Example part of lookup table for tax bands codes with a 3-level hierarchy:
| refcode | description_en | description_cy | hierarchy | sort |
|---|---|---|---|---|
| A | Tax band A | Band treth A | 14 | |
| A1 | Tax band A1 | Band treth A1 | A | 15 |
| A1a | Tax band A1a | Band treth A1a | A1 | 16 |
| A1b | Tax band A1b | Band treth A1b | A1 | 17 |
| A1c | Tax band A1c | Band treth A1c | A1 | 18 |
There is no limit to how many levels a hierarchy can have. However, a dimension value can only relate to a single value above it in the hierarchy. For example, sub-band 'A1' could not sit below both 'A' and 'A-'.
If you have a hierarchy you don't know how to implement, email richard.davies3@gov.wales for support.
Descriptions
Descriptions of all dimension values should be:
- concise and clearly explain what the dimension value represents
- in sentence case, except for proper nouns, for example 'Doses allocated to Wales'
- unique and distinct from each other
- provided in both English and Welsh
Lookup table notes
Lookup table notes can be provided, but are not currently shown in the consumer view in SW3. If notes contain important information, you should ensure this information is also provided in the most appropriate metadata section.
Dimensions containing text or numbers where no lookup table is required
No lookup table is required if the dimension values used in the data table can be used directly as descriptions. This is only the case if:
- dimension values consist of letters, numbers or symbols that are the same in English and Welsh
- a sort order does not need to be stated
- no hierarchies and notes are needed
For example, in our council tax example if the descriptions only needed to be 'A', 'B' etc, instead of 'Tax band A', 'Tax band B' etc. Or as another example, if age in years was used as dimension values, such as '18', '19' etc.
Dimension names
When you add reference data in SW3, you’ll also need to add what you want the dimension to be called on the consumer side.
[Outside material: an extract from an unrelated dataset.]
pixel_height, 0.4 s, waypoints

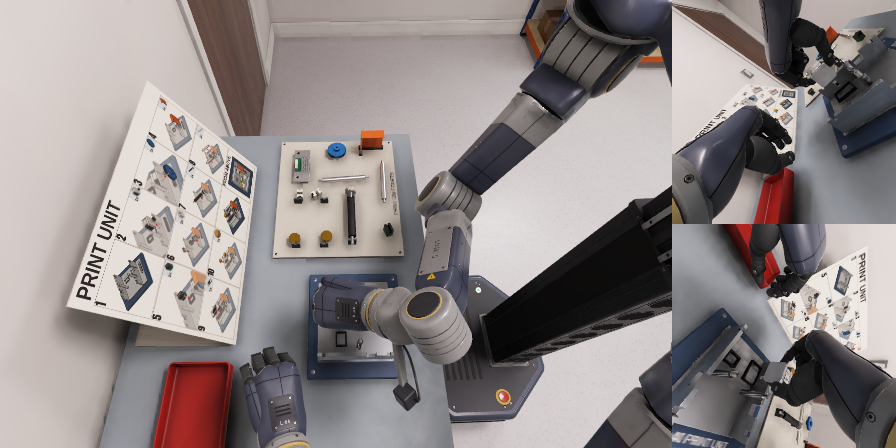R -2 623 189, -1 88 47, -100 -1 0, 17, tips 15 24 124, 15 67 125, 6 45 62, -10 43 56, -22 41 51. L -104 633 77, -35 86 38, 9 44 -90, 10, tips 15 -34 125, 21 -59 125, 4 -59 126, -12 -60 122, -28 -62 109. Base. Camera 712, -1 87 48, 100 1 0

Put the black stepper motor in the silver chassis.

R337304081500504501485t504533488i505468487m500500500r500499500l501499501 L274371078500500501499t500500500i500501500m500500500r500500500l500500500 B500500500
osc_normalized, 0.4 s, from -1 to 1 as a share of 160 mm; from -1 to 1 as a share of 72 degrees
Dimension names should be:
- concise and clearly explain what the dimension contains
- in sentence case, except for proper nouns, for example 'Local authorities'
Measure or data types
A measure, or data type, indicates what the data value represents. You must include a column for this in your data table, even if there is only one type of measure in your dataset. Including measures helps consumers better understand the data in your dataset.
For a dimension containing measures, you should prepare your own lookup table. You will upload this to SW3. It should be in the same format as other lookup tables, with the following additional columns:
| Heading | What the column contains |
|---|---|
| type | Any of the following:
|
| format | Any of the following:
|
| decimal | If 'decimal' or 'float' has been entered for 'format':
|
Example measure lookup table for our council tax example:
| refcode | type | format | decimal | sort | description_en | description_cy |
|---|---|---|---|---|---|---|
| 1 | count | decimal | 2 | 1 | Council tax in £ | Treth gyngor mewn £ |
| 2 | percentage | percentage | 2 | % of median monthly salary | % y cyflog misol canolrifol | |
| 3 | rank | integer | 3 | Rank of council tax band | Safle band treth gyngor |
Please note this example is for demonstration purposes only and is not a genuine lookup table for council tax data.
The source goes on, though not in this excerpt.